La Liga
Kylian Mbappé ha pasado de fichaje llamado a gobernar el Bernabéu a convertirse en el gran foco de debate interno. El cierre de temporada deja heridas, gestos discutidos y una sensación incómoda: el vestuario no funciona alrededor de una estrella única.
En el Real Madrid, cada ausencia, cada viaje y cada silencio pesan más en el tramo decisivo. Y ahí aparece Vinicius, todavía dolido por los silbidos, las críticas constantes y la sospecha que acompaña cada partido.
Kylian Mbappé pierde autoridad en el Real Madrid
Kylian Mbappé llegó para marcar una época, pero su primer gran examen emocional no ha ofrecido la imagen esperada. En el club molesta que el francés no haya transmitido ese compromiso feroz que siempre se exige a los líderes.
Las críticas han crecido por su gestión de los últimos días, con informaciones que hablan de distancia con parte del grupo. No se le discute el talento. Se le discute la sensación de ir por libre cuando el equipo necesitaba unidad.
El Mundial aparece en el horizonte y algunos interpretan que Kylian Mbappé mira más a Francia que al presente blanco. Ese matiz puede convertirse en un problema enorme para Florentino Pérez.
Vinicius se rebela ante las críticas y mira su futuro
Mientras tanto, Vinicius atraviesa una temporada emocionalmente agotadora. El brasileño sigue respondiendo, pero no se siente plenamente protegido. Su doblete reciente recordó que continúa siendo diferencial, capaz de romper partidos incluso cuando el ambiente no acompaña.
Sin embargo, en su entorno crece la idea de que el desgaste empieza a ser demasiado alto para seguir sin garantías. El extremo quiere demostrar que puede ser el mejor jugador del mundo. Incluso por encima de Kylian Mbappé, con quien comparte foco.
La convivencia deportiva entre ambos no es sencilla. Dos egos competitivos, dos estrellas globales y una misma zona emocional dentro del ataque. En Laliga, Vinicius ha sido decisivo muchas noches, pero también ha vivido episodios de tensión con rivales, árbitros y gradas.

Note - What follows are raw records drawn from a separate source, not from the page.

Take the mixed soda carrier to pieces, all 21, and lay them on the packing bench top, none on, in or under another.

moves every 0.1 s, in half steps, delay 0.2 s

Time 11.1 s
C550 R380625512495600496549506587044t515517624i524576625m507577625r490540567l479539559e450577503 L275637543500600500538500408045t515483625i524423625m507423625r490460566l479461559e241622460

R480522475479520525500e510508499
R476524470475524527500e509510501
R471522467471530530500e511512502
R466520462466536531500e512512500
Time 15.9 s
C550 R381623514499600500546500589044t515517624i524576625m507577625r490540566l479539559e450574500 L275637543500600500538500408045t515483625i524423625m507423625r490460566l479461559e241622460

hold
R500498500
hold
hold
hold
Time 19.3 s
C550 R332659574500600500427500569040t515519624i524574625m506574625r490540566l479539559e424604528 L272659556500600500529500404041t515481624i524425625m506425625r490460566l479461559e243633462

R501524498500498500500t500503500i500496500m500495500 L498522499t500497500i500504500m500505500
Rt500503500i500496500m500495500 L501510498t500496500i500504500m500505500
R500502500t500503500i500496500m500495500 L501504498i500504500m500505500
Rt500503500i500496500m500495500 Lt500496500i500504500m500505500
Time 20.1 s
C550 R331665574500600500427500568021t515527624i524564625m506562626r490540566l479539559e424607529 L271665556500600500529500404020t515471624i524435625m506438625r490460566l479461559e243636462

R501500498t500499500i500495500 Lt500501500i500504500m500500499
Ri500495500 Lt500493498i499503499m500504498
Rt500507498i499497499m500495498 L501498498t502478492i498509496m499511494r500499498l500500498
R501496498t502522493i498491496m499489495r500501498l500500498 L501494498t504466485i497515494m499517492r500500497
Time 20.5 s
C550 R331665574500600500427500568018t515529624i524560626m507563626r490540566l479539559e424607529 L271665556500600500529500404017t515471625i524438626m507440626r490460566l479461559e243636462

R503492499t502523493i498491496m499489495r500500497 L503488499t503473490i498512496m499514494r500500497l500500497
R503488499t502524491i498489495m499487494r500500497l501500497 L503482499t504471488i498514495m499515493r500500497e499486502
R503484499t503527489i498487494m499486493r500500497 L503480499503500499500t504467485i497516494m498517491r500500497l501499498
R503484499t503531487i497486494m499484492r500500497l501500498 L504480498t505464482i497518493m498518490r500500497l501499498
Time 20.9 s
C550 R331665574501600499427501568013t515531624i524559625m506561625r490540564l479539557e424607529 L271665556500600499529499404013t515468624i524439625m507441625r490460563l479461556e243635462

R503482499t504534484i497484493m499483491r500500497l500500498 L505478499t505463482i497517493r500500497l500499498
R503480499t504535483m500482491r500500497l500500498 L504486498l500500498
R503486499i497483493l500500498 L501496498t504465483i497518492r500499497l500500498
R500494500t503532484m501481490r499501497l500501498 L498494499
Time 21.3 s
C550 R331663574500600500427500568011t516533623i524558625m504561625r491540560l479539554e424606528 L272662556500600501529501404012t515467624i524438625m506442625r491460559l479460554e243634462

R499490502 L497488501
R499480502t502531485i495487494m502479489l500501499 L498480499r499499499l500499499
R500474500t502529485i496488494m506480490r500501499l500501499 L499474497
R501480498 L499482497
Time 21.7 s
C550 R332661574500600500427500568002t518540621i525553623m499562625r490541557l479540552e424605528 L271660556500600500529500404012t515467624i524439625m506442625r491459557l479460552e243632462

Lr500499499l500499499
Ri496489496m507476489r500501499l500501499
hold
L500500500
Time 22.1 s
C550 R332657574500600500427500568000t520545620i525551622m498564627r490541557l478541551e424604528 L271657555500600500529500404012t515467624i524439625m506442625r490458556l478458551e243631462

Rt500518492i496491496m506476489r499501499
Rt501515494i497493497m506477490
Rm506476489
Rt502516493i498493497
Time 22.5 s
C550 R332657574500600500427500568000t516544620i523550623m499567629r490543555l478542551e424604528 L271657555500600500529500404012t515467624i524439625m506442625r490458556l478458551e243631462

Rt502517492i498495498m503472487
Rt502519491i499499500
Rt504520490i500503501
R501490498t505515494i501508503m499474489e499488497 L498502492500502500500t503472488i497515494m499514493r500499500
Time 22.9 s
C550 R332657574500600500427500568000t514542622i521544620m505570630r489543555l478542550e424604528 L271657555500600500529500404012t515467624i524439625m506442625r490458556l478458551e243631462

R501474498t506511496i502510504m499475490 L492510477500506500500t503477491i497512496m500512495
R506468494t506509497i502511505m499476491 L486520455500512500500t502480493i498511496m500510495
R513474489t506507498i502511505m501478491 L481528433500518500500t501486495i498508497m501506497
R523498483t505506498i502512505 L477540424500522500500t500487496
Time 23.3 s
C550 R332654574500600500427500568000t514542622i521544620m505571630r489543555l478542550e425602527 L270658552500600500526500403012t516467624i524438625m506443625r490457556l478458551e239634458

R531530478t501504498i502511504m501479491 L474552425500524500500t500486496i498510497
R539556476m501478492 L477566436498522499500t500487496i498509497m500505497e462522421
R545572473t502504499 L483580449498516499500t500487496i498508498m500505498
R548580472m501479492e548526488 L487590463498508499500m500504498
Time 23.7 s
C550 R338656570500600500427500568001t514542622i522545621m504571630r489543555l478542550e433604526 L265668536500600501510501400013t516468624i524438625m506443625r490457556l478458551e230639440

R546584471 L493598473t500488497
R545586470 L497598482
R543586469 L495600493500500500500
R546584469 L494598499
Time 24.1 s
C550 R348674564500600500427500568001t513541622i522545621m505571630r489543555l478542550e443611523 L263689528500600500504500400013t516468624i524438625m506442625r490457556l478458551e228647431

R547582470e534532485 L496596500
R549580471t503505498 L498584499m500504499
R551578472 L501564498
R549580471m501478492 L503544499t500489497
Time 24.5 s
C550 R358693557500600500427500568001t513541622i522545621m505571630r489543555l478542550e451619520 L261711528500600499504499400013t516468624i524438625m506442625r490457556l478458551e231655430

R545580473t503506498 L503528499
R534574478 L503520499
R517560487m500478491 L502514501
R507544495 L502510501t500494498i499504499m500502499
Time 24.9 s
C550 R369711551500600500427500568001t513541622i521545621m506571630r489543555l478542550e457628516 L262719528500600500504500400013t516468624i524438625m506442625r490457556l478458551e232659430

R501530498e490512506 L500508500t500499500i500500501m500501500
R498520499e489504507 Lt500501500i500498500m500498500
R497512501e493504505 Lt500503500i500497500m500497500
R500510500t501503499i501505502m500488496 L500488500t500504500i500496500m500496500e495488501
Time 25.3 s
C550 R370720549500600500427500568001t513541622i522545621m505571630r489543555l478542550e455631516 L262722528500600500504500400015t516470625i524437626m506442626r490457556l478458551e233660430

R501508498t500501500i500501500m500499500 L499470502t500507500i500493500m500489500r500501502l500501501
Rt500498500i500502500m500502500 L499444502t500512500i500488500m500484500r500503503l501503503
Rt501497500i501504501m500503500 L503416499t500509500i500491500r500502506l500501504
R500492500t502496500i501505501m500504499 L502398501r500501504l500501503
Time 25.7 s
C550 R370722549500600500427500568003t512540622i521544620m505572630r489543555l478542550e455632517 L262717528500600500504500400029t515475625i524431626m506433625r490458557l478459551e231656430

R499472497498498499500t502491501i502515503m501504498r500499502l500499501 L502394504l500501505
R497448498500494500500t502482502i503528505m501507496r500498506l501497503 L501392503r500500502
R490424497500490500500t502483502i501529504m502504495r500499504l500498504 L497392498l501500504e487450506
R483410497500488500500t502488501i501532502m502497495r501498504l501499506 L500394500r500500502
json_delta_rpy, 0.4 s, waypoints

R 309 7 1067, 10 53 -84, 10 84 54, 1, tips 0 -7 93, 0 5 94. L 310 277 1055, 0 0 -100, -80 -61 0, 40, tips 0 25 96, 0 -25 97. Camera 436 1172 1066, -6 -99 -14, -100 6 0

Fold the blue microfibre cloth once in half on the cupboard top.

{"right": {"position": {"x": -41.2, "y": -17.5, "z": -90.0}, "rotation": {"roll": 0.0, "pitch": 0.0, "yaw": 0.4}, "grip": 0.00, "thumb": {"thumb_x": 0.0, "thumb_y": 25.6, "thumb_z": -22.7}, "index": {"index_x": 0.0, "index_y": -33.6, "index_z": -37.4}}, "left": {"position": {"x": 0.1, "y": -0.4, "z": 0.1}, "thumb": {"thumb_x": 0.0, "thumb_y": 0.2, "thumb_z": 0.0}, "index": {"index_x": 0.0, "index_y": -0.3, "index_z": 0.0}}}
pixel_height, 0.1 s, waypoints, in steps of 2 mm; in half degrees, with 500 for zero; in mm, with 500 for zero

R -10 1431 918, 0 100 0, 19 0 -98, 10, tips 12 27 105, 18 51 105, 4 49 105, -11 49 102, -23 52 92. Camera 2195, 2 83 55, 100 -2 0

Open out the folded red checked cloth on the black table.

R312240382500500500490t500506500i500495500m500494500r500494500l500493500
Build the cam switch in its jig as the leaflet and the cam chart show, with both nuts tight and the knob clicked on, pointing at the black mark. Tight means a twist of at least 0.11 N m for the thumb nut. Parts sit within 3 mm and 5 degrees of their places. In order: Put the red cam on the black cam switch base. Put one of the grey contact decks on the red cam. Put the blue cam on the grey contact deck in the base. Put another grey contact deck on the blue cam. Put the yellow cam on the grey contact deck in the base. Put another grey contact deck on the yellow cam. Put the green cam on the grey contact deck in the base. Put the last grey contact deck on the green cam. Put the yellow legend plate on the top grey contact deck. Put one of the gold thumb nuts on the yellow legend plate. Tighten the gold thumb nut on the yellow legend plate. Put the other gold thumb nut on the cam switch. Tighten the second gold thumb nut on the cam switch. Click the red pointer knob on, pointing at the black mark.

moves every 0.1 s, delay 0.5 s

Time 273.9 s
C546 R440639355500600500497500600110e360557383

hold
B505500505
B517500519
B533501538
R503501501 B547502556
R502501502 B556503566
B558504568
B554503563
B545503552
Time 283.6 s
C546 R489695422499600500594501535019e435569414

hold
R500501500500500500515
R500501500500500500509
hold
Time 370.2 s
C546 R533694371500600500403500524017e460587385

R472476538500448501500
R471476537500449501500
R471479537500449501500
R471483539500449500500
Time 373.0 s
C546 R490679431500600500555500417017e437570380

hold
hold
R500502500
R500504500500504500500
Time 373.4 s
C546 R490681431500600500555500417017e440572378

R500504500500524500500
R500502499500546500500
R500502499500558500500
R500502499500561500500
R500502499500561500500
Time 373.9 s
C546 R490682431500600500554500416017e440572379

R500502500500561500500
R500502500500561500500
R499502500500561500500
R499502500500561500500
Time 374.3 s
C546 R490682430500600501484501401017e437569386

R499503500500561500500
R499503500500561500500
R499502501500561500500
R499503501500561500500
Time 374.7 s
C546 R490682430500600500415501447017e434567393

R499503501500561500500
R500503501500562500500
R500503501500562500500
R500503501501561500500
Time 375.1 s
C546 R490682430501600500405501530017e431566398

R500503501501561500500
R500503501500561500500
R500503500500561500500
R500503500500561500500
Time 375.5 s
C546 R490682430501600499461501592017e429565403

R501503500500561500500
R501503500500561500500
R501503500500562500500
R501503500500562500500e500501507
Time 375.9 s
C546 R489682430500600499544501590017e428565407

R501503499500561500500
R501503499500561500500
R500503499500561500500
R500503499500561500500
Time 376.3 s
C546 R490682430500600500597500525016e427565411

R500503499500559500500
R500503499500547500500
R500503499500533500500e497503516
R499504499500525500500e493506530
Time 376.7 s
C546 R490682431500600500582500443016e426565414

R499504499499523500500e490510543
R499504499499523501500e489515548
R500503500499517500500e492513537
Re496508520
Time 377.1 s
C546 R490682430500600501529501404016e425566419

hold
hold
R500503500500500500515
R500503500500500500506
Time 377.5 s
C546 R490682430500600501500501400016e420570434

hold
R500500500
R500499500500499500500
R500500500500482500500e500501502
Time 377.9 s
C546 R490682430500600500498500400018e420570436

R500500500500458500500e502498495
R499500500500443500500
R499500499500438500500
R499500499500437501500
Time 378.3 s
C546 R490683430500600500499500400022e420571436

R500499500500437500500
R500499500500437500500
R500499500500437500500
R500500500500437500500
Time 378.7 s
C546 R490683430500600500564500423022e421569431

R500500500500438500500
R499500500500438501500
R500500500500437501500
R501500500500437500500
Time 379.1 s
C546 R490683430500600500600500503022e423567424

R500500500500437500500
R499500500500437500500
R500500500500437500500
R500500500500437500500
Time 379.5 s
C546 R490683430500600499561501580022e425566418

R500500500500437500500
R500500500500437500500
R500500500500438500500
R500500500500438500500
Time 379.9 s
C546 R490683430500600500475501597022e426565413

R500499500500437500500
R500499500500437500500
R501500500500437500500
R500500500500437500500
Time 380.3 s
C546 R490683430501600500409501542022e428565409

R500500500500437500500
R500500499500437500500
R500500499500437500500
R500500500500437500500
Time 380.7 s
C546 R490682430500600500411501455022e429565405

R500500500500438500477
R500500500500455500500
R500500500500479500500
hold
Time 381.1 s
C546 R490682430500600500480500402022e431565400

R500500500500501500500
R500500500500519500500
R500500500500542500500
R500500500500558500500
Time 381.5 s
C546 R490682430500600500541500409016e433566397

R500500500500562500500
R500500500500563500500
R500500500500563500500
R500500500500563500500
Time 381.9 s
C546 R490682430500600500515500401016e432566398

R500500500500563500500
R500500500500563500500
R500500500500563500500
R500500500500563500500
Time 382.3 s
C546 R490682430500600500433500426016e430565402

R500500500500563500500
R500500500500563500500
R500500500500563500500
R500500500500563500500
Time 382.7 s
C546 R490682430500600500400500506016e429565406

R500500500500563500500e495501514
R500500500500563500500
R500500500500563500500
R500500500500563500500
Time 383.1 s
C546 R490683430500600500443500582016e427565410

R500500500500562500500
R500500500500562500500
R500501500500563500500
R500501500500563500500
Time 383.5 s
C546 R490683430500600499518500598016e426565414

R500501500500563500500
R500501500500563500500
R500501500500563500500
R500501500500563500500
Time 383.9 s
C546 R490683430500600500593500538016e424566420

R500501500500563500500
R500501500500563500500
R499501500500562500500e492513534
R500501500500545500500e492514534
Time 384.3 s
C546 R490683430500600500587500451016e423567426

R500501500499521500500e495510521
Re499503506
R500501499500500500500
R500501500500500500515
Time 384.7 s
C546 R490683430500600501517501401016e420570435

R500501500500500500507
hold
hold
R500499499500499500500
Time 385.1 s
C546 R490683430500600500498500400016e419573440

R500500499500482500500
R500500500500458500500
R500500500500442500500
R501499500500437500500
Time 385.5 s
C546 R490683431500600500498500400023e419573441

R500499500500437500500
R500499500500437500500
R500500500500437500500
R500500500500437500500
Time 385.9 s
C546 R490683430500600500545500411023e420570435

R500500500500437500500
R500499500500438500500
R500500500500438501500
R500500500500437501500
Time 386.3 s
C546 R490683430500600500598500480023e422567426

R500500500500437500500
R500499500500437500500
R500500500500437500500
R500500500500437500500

El pulso silencioso entre Vinicius y Mbappé
El debate ya no es solo futbolístico. También es jerárquico. ¿Quién manda realmente en el ataque del Real Madrid?. Kylian Mbappé tiene nombre, impacto comercial y una carrera descomunal, pero Vinicius posee historia reciente, títulos y peso en el vestuario.
Esa diferencia importa. El brasileño se siente legitimado por lo que ya ha dado al club en noches grandes de Champions. Por eso su renovación, que parecía cuestión de tiempo, empieza a tener más aristas de las previstas por la dirección deportiva.
Si no percibe respaldo total, Vinicius podría escuchar ofertas. En Europa sobran clubes capaces de convertir una duda en operación histórica.
Florentino Pérez no descarta un golpe inesperado
Florentino Pérez observa el escenario con frialdad. En el Real Madrid nadie es intocable si el rendimiento o el equilibrio se resienten. Una megaoferta por Kylian Mbappé obligaría a estudiar todos los factores: dinero, vestuario, imagen y planificación deportiva.
Vender al francés sería una decisión sísmica, pero también una forma de recuperar autoridad si el proyecto gira sin control. La directiva sabe que Laliga exige regularidad y que Europa castiga cualquier fisura interna. El talento no basta sin compromiso.
El caso Vinicius también preocupa. Perder al brasileño por falta de cuidado institucional sería un golpe deportivo y simbólico enorme. El Real Madrid afronta una encrucijada inesperada: proteger a Vinicius, reconducir a Kylian Mbappé o asumir una venta impensable.
El próximo verano puede definir más que una plantilla. Puede decidir quién será la verdadera cara del proyecto blanco.